I haven’t been on a family vacation in five years. In fact, I haven’t been on ANY vacation in five years. My honeymoon to Cancun was the last real trip and that was indeed a trip. When my mom proposed I join them on an excursion to Destin, Florida, I thought, “YES finally a real vacation.” My sister and her SF (Special Friend) went, too, although they stayed in a condo down the street from ours. Husband did not, for reasons I will not go into here, accompany us to the Sunshine State. My mom and dad and I drove ten hours to the panhandle in a lovely rental SUV-thingy. My sister and her SF drove separately and we met periodically through the week.
During the week I was in Florida I managed to get a raging head cold AND start my Dirty Lady Time. I also have eczema. As biological disasters go, I was batting a thousand. I spent the first three nights of the trip stoned out of my mind on cold medicine. But let me tell you, that generic ny-quil blue stuff for sore throats is the magic elixir of sinus colds as far as I’m concerned. In the absence of a good hot toddy, try the blue stuff. Also good if you have crippling cramps from the aforementioned DLT.
As a big word nerd* I read all the signs on the road. The top three signs from this trip:
1. FREE HOT! breakfast WordPress’s font capabilities prevent me from illustrating this better, but the first two words and punctuation were HUUUGE and then ‘breakfast’ was tiny. This sign prompted a fifteen-minute conversation between me and my dad including – Do they charge for COLD? Can you get a side of cold? Can you take the HOT! around with you places?
2. TOURIST INFO HOSPITAL My dad was way more tickled about the idea that there is a special hospital for tourists and info.
3. Boobie BungalowObviously a purveyor of Adult distractions. The impressively large piece of plywood sported a hand-painted blonde in a red bikini. If only we’d had time to stop and snap a photo… I just think saying the phrase ‘boobie bungalow’ is funny. “Boobie” is a funny word anyway and the alliteration of ‘boobie’ and ‘bungalow’…well, hilarity ensues.
There was a lot of lying on the beach and jumping around in the waves. The best day was a few hours before Tropical Storm Claudette rolled in and the waves were choppy and strong. That’s the best time to jump in, I think, when there’s a slight chance that the sea might eat you. Of course, I am always coated in a thick layer of Banana Boat’s best SPF 212 T-shirt In A Bottle. I have fair skin that doesn’t tan well, so I tend to use the thick stuff that takes half an hour to apply and then you look sort of atomically bright white. Whatever. I’m not getting skin cancer if I can help it.
We shopped at the outlet malls and ate dinner in restaurants that served pretty much the same thing, but who cares, fried scallops ROCK. Naturally every night featured a screeching serenade from whatever sandy sunburned kids happened to be sitting nearby. What is it with me and screeching children? They follow me – restaurants, movie theaters, concerts – they’re always there.

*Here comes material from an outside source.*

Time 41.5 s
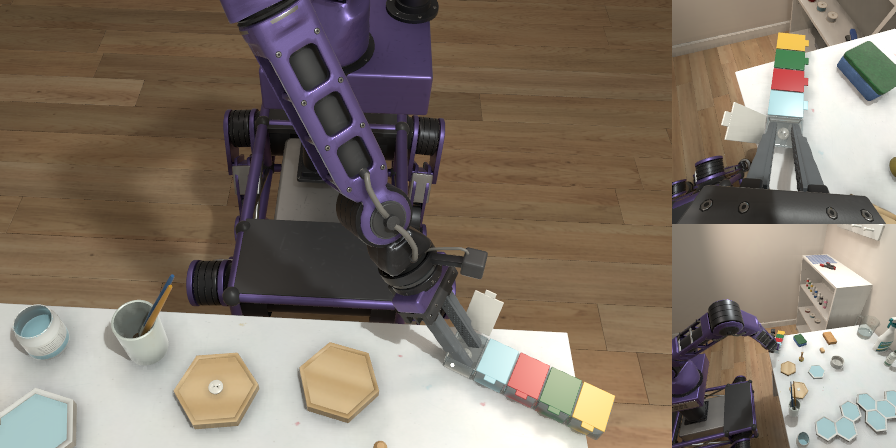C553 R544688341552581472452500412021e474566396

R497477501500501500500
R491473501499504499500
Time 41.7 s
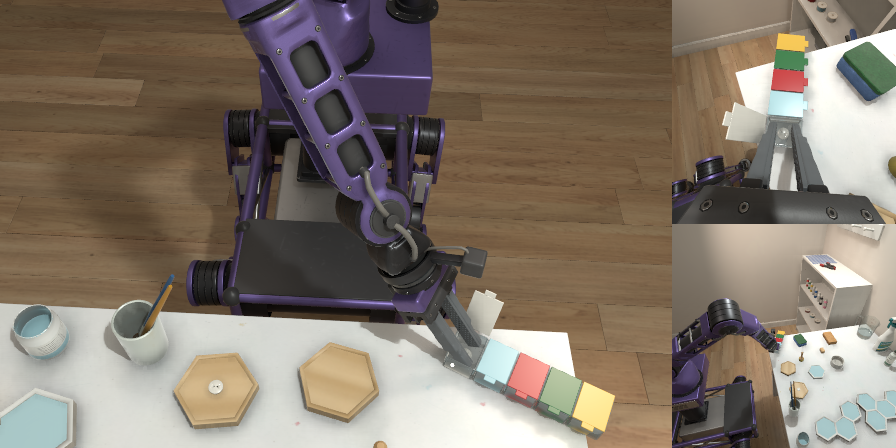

My whole life my dad has dragged us out to the backyard to look for meteors.** The Perseids, the Leonids, whatever comet is flying by. There have been two instances when this really paid off – once, on a lake in Canada my dad and I were the only two who happened to see the most spectacular shooting star ever. It was like the fake kind in movies, glittering with a trillion-mile-long tail. The second time was somewhere in Florida when the shooting star broke into two pieces and one flamed green. This year, on our Florida vacation, Dad and I made the ten-minute trek to the beach to spread out a blanket and see what we could see. We knew we couldn’t see much before midnight but you never know. The first night was a total bust. The second night proved more fruitful on many fronts – we saw about five actual meteors, but the real show was the couple in the middle of their respective Big Finishes about twenty yards away. Yes, I walked onto the beach with my dad (who’s 66) just in time to hear Cletus give Bobby Sue a Saturday Night Special. Just when I thought we’d gotten past the supreme awkwardness of that bit, a trio of people twenty yards in the other direction started having a huge argument about TRAAAACEEEYYYYY. I know her name was Tracey because the one woman kept hoarsely hissing “TRAAAAYY-SAAAAY.”

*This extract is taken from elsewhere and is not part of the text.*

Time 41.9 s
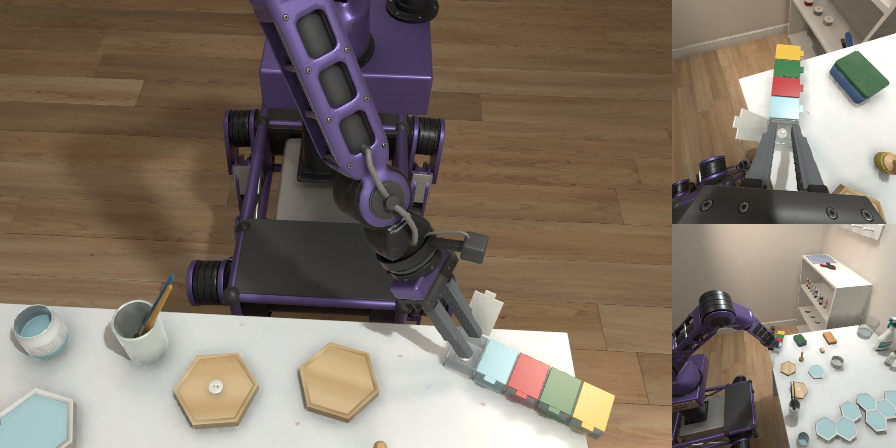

I got a little tan, got some great clothes, ate more seafood than you can shake a trident at. And I was ready to be home. I missed Husband and the Ferrets. Thank God I got home before ALL the plants died (Husband didn’t water them and they were pretty crispy). I was glad to be in my OLB*** and see my garden glowy balls changing color in the dark.
* I always want to write that ‘werd nerd’ or ‘werd nord.’
** Meteors? Meteorites? We never know which is correct.